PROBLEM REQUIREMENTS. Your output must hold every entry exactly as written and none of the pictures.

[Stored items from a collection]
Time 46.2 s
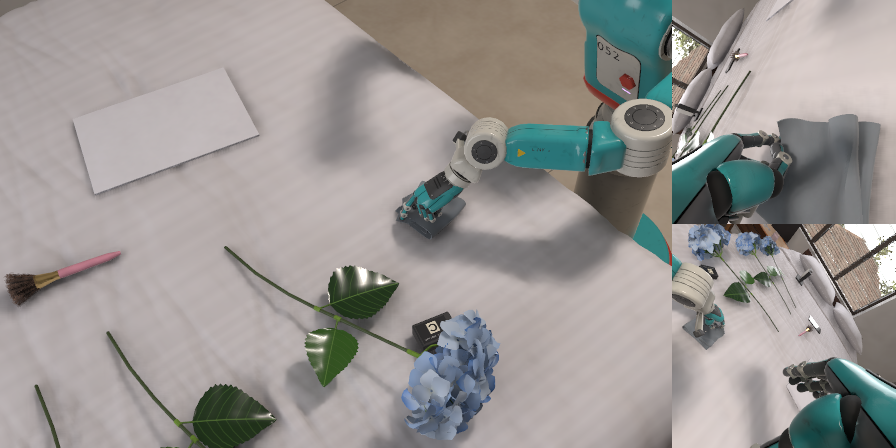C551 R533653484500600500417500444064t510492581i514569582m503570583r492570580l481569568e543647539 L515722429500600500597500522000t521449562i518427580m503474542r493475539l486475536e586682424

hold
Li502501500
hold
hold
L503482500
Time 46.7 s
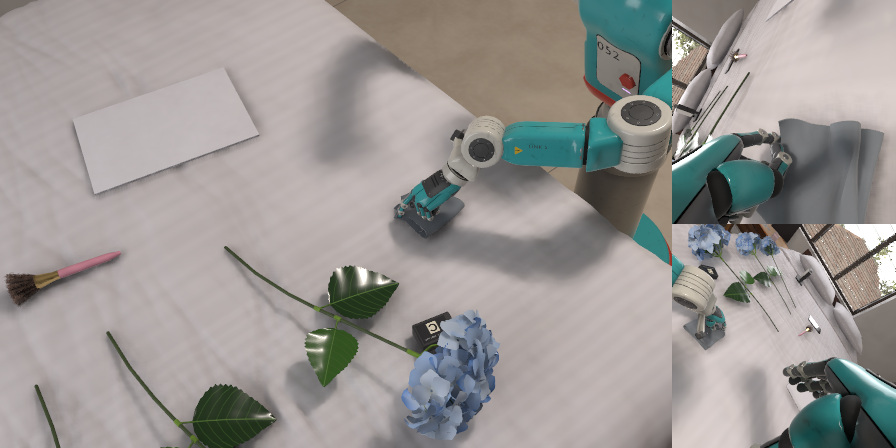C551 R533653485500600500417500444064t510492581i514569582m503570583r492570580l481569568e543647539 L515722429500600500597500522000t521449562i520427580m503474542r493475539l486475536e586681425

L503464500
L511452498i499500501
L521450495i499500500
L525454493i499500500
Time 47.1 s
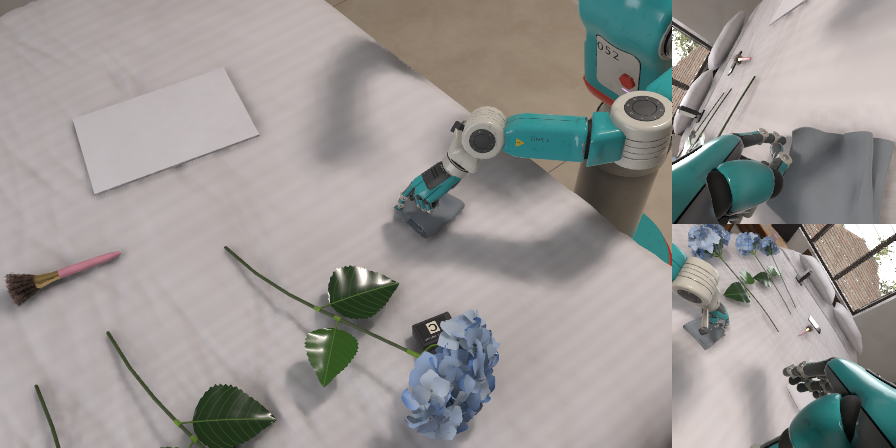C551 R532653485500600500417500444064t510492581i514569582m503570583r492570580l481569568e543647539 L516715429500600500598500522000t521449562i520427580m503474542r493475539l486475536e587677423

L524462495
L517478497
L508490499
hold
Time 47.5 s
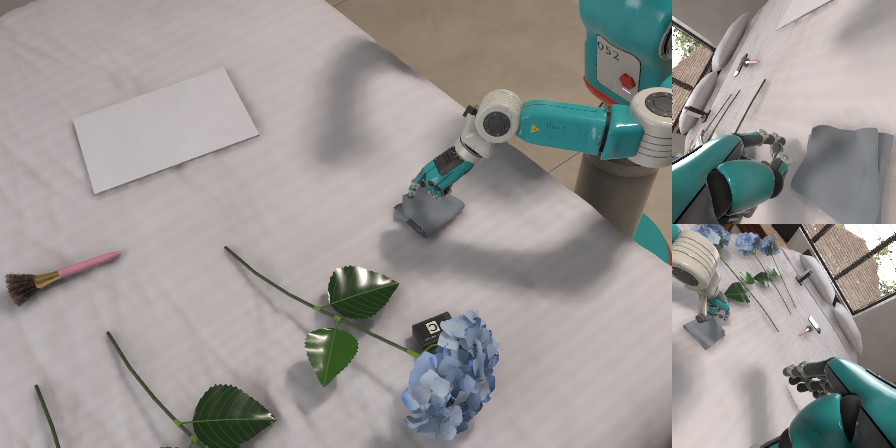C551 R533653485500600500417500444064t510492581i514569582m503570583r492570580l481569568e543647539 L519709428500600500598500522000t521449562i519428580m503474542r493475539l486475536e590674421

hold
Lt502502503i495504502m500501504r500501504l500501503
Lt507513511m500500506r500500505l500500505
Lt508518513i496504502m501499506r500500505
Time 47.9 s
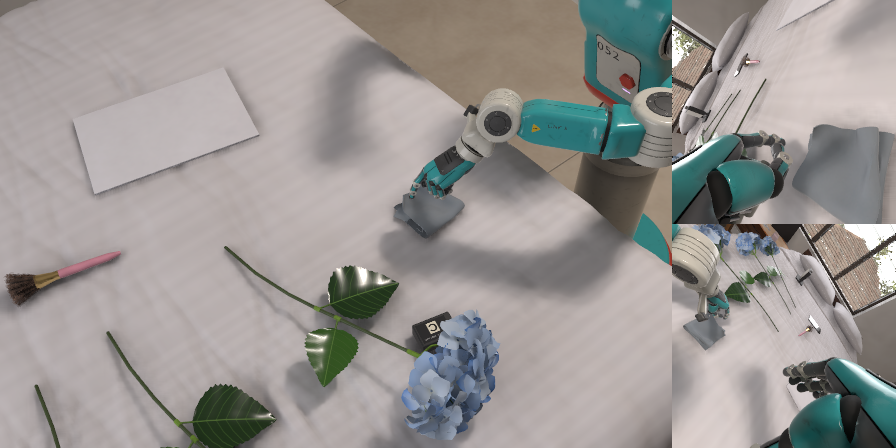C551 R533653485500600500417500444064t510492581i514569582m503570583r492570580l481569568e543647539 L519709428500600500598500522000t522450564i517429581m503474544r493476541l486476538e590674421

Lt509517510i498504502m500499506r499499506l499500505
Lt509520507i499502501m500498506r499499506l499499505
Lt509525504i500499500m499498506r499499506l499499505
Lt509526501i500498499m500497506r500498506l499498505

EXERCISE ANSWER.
Time 46.2 s
C551 R533653484500600500417500444064t510492581i514569582m503570583r492570580l481569568e543647539 L515722429500600500597500522000t521449562i518427580m503474542r493475539l486475536e586682424

hold
Li502501500
hold
hold
L503482500
Time 46.7 s
C551 R533653485500600500417500444064t510492581i514569582m503570583r492570580l481569568e543647539 L515722429500600500597500522000t521449562i520427580m503474542r493475539l486475536e586681425

L503464500
L511452498i499500501
L521450495i499500500
L525454493i499500500
Time 47.1 s
C551 R532653485500600500417500444064t510492581i514569582m503570583r492570580l481569568e543647539 L516715429500600500598500522000t521449562i520427580m503474542r493475539l486475536e587677423

L524462495
L517478497
L508490499
hold
Time 47.5 s
C551 R533653485500600500417500444064t510492581i514569582m503570583r492570580l481569568e543647539 L519709428500600500598500522000t521449562i519428580m503474542r493475539l486475536e590674421

hold
Lt502502503i495504502m500501504r500501504l500501503
Lt507513511m500500506r500500505l500500505
Lt508518513i496504502m501499506r500500505
Time 47.9 s
C551 R533653485500600500417500444064t510492581i514569582m503570583r492570580l481569568e543647539 L519709428500600500598500522000t522450564i517429581m503474544r493476541l486476538e590674421

Lt509517510i498504502m500499506r499499506l499500505
Lt509520507i499502501m500498506r499499506l499499505
Lt509525504i500499500m499498506r499499506l499499505
Lt509526501i500498499m500497506r500498506l499498505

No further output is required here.